"We absolutely deny any suggestion of concealment." That was the bold assertion by Brian Bryan, our Deputy Head of RAE Strategy, when confronted last week with the news that 74 academic staff had been discovered in a large cellar beneath the Chemistry Block.
These academics might still have been confined but for the alertness of a local pensioner, Freda Jolly (89), who was out walking her dog.
"Mimsie suddenly started sniffing at the side of the building," she told our reporter Keith Ponting (30). "I went over and I heard cries coming from below the ground and found a large bolted door. When I undid the bolt, out tumbled all these poor people. I always said there was something funny about people from the university."

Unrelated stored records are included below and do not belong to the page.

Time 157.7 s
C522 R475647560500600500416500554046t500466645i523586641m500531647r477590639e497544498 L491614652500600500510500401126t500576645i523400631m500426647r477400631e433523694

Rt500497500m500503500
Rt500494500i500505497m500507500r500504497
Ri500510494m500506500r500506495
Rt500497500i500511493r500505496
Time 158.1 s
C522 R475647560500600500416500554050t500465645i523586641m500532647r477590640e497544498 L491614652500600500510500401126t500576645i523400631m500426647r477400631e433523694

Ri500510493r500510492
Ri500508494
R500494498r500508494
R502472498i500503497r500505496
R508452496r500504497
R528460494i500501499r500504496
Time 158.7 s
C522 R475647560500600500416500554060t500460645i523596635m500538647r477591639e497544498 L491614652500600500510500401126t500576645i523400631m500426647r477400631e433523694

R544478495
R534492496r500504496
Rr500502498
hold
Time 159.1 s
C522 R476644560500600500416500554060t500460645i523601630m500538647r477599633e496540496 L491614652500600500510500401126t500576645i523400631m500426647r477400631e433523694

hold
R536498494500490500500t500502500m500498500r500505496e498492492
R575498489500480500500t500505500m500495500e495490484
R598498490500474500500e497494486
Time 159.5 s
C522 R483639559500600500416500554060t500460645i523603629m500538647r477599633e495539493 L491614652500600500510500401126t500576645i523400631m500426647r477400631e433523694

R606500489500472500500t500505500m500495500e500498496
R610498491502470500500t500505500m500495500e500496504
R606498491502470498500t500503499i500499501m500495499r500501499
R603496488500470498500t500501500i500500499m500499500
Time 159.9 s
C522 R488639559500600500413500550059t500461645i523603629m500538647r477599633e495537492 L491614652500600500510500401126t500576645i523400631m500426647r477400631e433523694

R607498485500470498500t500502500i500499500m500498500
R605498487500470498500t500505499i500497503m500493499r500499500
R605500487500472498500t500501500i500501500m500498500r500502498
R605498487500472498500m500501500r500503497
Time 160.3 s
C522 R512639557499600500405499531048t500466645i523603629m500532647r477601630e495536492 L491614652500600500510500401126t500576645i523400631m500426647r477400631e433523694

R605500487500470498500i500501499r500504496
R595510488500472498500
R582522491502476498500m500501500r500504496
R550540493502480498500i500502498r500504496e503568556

Mr Bryan admitted that all the "discovered" staff were research-inactive but denied that they had been hidden to improve the university's RAE submission. "They were not so much hidden," he said, "as categorially reassigned." (Mimsie is nine and a half years old.)
Balancing the books
"Nobody's perfect." That was the reaction of Louise Bimpson, our Corporate Director of Human Resources, to the complaint by Bill Wakeham, Vice-Chancellor of the University of Portsmouth, that physics departments contained too many upper middle-class white men. While admitting that the description fitted the Poppleton Department of Physics, which currently consists of 14 upper middle-class white men, she claimed that such imbalances were endemic in universities.
"Our Sociology Department, for example, contains more than the average number of lower-middle-class whingers. There is also an abundance of cigarette-smoking aesthetes in the English Department, a surfeit of very elderly men wearing brown corduroy in the History Department, a plenitude of demented crystal-gazers in the Department of Complementary Medicine and a superfluity of people in higher management with extreme language difficulties," she said.

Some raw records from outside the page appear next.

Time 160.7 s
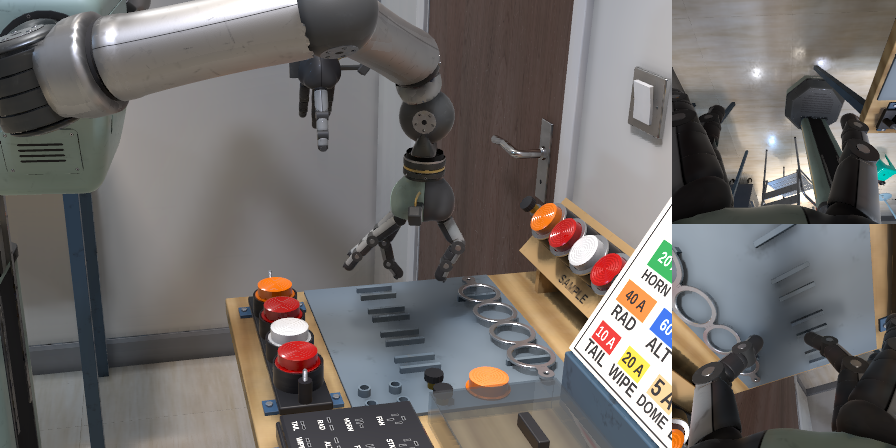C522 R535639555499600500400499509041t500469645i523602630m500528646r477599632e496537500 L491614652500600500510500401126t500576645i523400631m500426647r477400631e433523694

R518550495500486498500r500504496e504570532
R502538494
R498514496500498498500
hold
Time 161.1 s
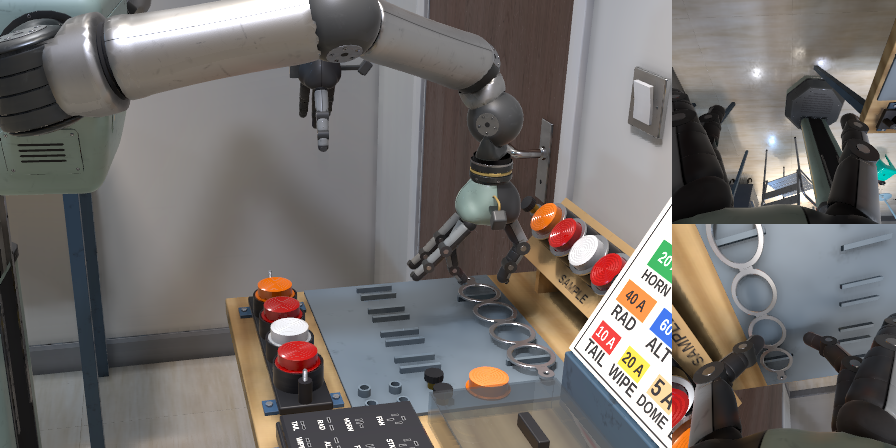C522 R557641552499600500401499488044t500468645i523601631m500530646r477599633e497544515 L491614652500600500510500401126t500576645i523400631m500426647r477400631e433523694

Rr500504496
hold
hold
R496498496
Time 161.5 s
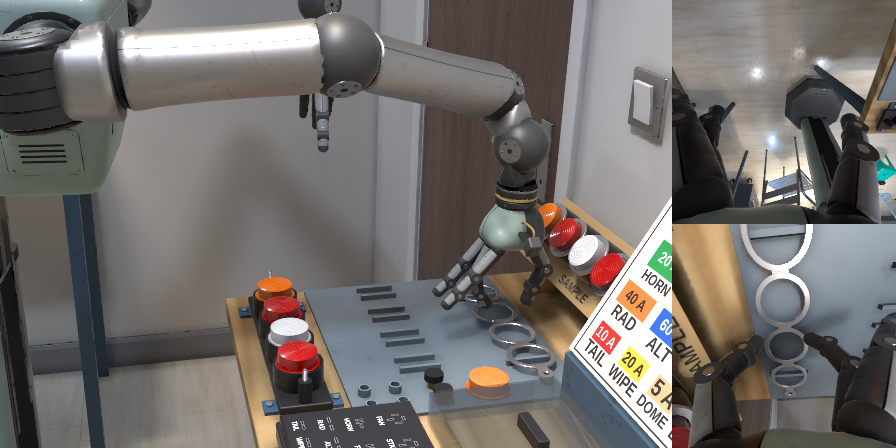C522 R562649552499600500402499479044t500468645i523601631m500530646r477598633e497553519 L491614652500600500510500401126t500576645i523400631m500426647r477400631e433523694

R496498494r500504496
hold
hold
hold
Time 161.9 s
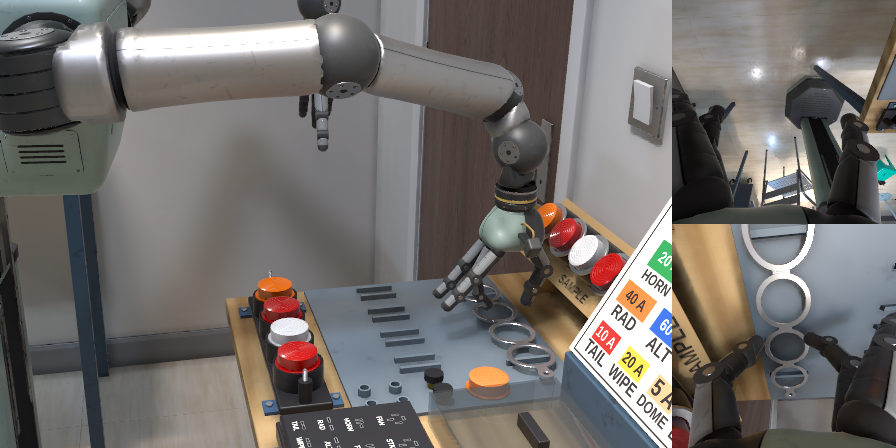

Ms Bimpson said she expected such differences would iron themselves out in time. "You only need to look back to the bad old days when this university was seriously overloaded with academics committed to a life of the mind. Just look at it now."
Appointments
We are pleased to announce that Doctor K.W. Kettelby, a Research Assistant in the Department of Molecular Biology, has had his contract extended by two months.

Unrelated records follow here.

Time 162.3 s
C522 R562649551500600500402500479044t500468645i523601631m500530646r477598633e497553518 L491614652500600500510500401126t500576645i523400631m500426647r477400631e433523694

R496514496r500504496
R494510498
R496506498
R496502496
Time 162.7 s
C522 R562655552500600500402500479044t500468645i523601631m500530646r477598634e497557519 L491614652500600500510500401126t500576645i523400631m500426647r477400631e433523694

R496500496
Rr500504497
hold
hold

"I am absolutely delighted by the news," he told The Poppletonian. "Although I've been working as a researcher at Poppleton for the past 24 years, this is the first time that I've been offered such a long-term contract."
Professor G.P. Erlich, who confirmed Kettelby's new appointment, told The Poppletonian that the decision had not been an easy one. "Although Kettelby has been a first-rate researcher in our department for nearly a quarter of a century, all of us on the appointments board were anxious that this extension should not be taken as a sign that he was being given 'a job for life'."
Thought for the week
(contributed by Jennifer Doubleday, Head of Personal Development)
I know that my "thoughts" are read by good people who believe in many different gods and by some who can't even bring themselves to believe in any god at all, but who could fail to be moved by this little reminder of the season that will soon be upon us all:
"He who has not Christmas in his heart will never find it under a tree."